Postby ella_b » Wed Apr 25, 2012 8:12 pm

Wow, I'm just reading all of these replies now - I'm not sure why I didn't get a notification about them but either way it's awesome to come back to this post almost 3 years later!!

Thankfully I can say that things have really improved for me. I can't pinpoint exactly what caused my improvements, but I will try and explain some of the changes I have made in hopes of helping anyone else out there. First of all I would recommend reading the book "The Power of Now" by Eckhart Tolle. It talks a lot about the negative mind, which it refers to as the "ego" and how we can listen to the ego and acknowledge it without buying in to what it's telling us. I've learned to control my thoughts a lot more, and just live in the moment instead of trying to predict and plan every situation I will face in the future.
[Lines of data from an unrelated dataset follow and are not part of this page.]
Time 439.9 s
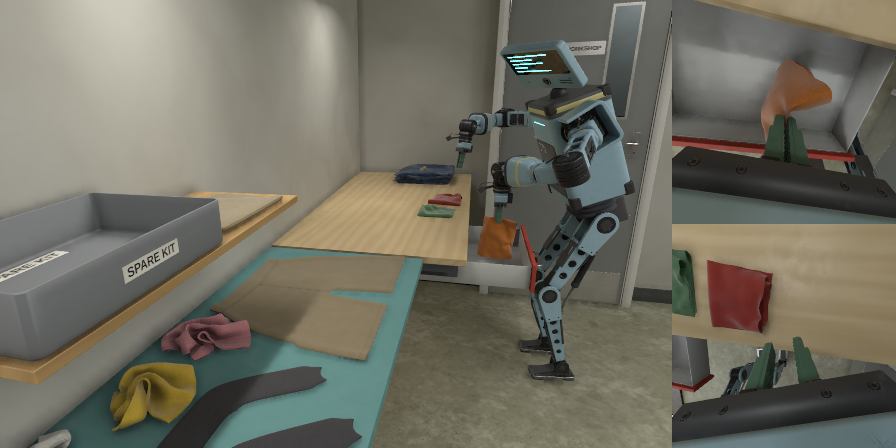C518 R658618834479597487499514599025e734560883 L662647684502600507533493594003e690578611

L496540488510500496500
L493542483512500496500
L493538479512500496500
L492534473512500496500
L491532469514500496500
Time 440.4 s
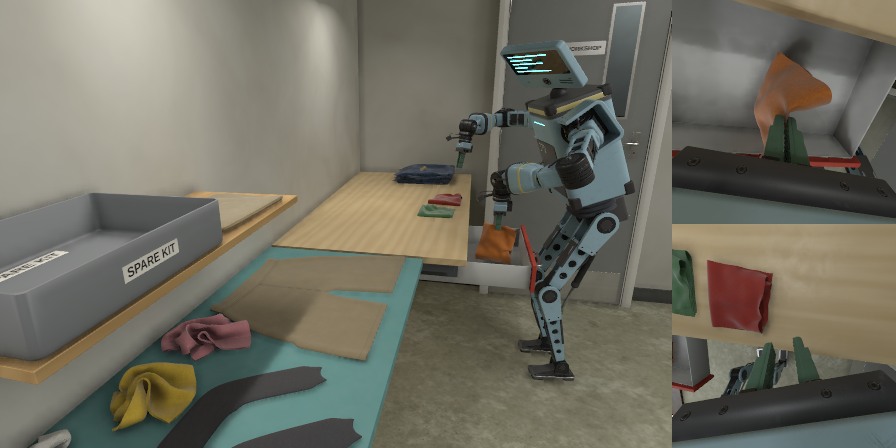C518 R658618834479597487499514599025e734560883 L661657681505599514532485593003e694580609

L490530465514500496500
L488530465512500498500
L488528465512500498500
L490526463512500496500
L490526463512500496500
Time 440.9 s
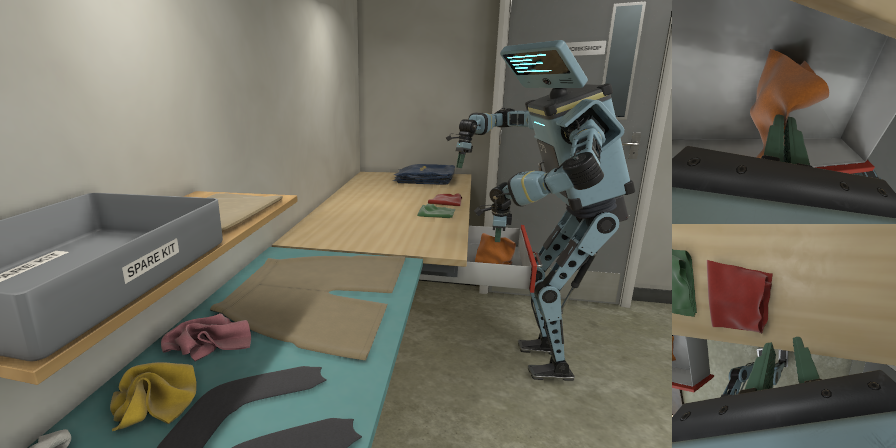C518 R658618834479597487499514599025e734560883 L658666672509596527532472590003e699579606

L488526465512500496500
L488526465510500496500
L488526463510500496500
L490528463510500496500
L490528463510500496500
It may help that I'm single now, although it's only been under 6 months since my last relationship. But I'm currently really embracing being single, focusing on bettering myself before I can be in a relationship. Reading inspirational quotes also really helps me on a daily basis, the website tinybuddha (dot) com is a great resource for quotes and articles about positive thinking and living in the moment. Buddhism in general is very connected to living in the moment and freeing yourself from negative thoughts. Although I wouldn't consider myself a Buddhist, I definitely look to quotes and teachings to help me on a regular basis. Lastly, I have been slowly weaning myself off of Effexor. I am currently down to 37.5mg, and when I wrote this post I think I was at 150mg. So if you are on medication I would suggest you consider lowering your dose, or changing the drug because different things work for different people.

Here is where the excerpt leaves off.